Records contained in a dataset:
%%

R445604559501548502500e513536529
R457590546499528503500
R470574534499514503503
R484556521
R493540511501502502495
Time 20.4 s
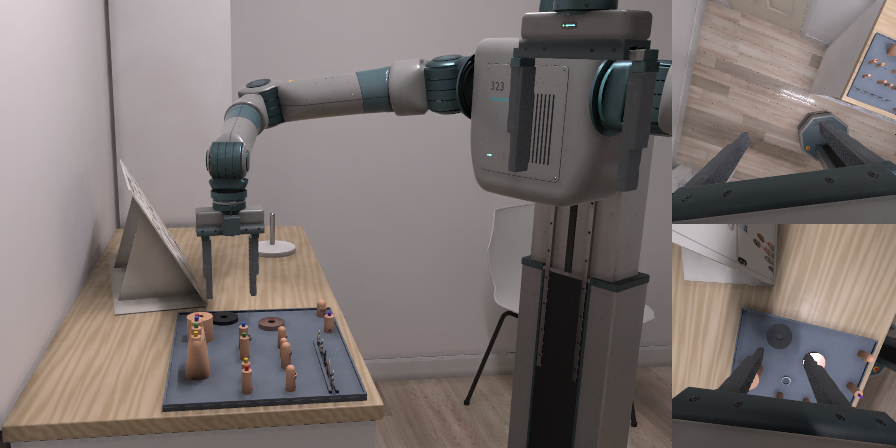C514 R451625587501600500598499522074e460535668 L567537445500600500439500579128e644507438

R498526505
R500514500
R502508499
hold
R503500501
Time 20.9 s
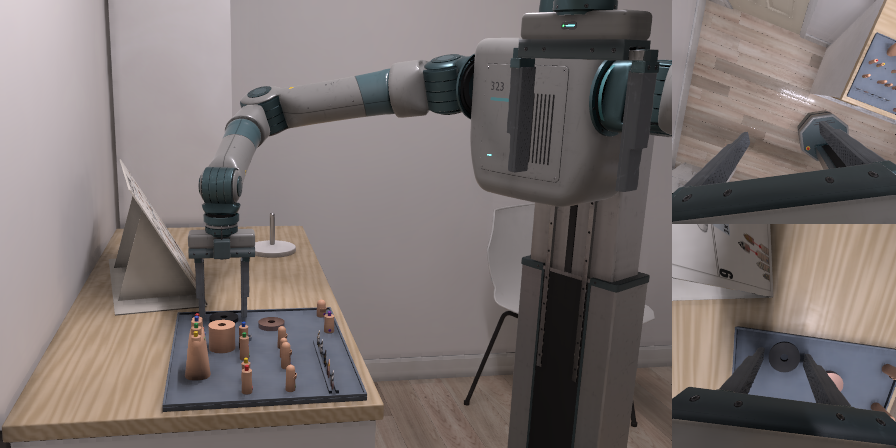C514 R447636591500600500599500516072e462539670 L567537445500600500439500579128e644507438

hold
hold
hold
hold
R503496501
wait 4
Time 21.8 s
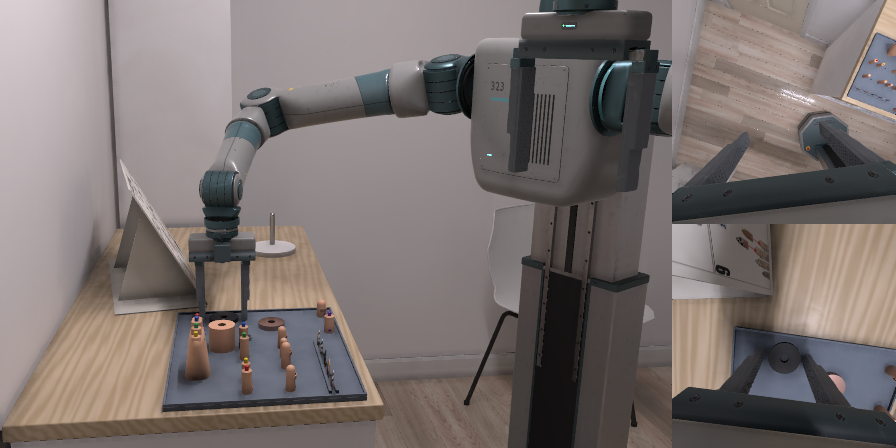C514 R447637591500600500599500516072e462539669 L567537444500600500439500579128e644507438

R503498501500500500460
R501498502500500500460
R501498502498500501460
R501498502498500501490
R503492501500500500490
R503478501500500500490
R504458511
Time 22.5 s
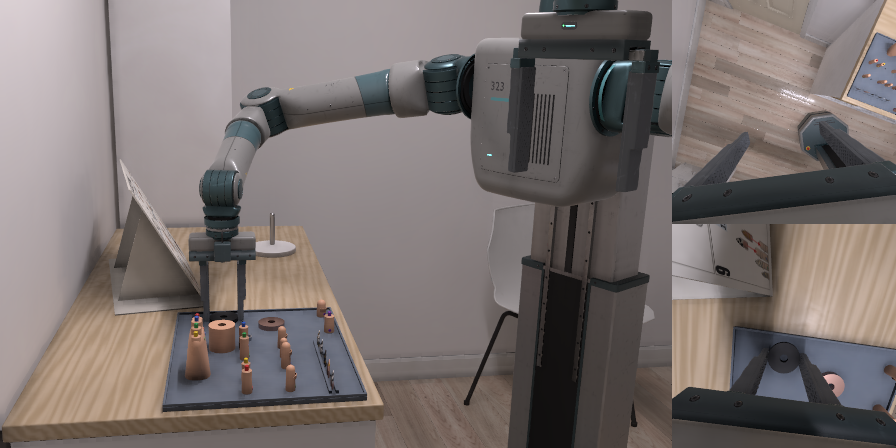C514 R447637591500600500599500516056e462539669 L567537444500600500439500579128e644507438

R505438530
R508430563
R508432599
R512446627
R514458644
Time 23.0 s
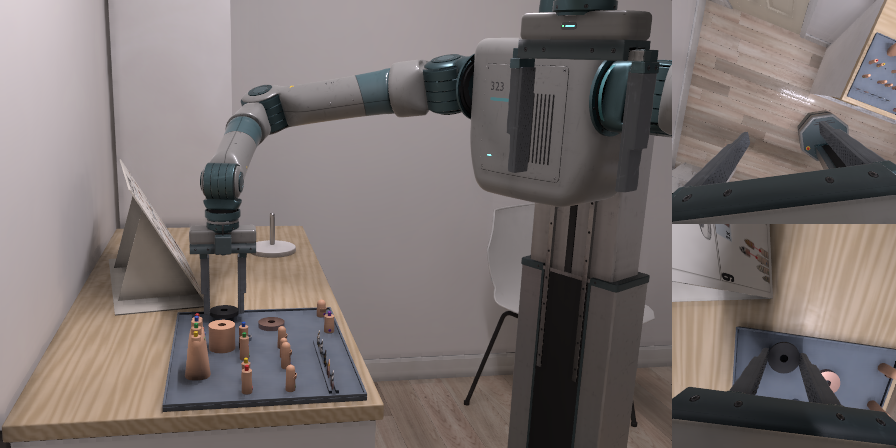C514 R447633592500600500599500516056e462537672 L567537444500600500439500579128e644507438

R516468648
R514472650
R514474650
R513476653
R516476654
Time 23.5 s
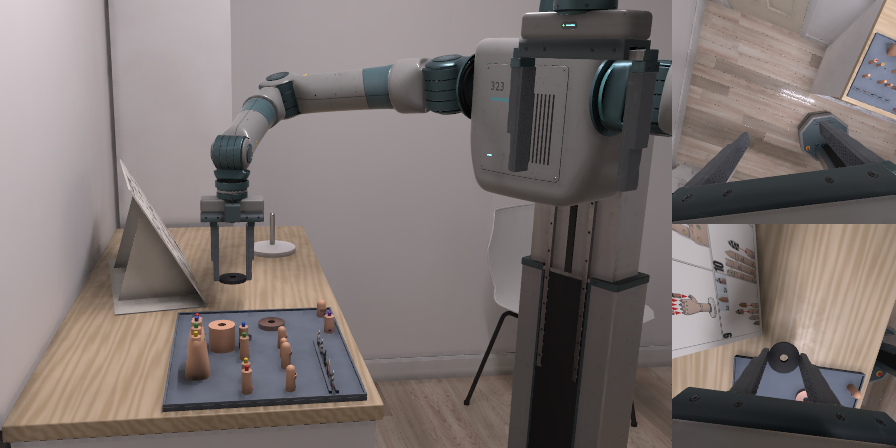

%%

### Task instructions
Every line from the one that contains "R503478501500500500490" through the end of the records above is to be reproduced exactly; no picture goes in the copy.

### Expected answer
R503478501500500500490
R504458511
Time 22.5 s
C514 R447637591500600500599500516056e462539669 L567537444500600500439500579128e644507438

R505438530
R508430563
R508432599
R512446627
R514458644
Time 23.0 s
C514 R447633592500600500599500516056e462537672 L567537444500600500439500579128e644507438

R516468648
R514472650
R514474650
R513476653
R516476654
Time 23.5 s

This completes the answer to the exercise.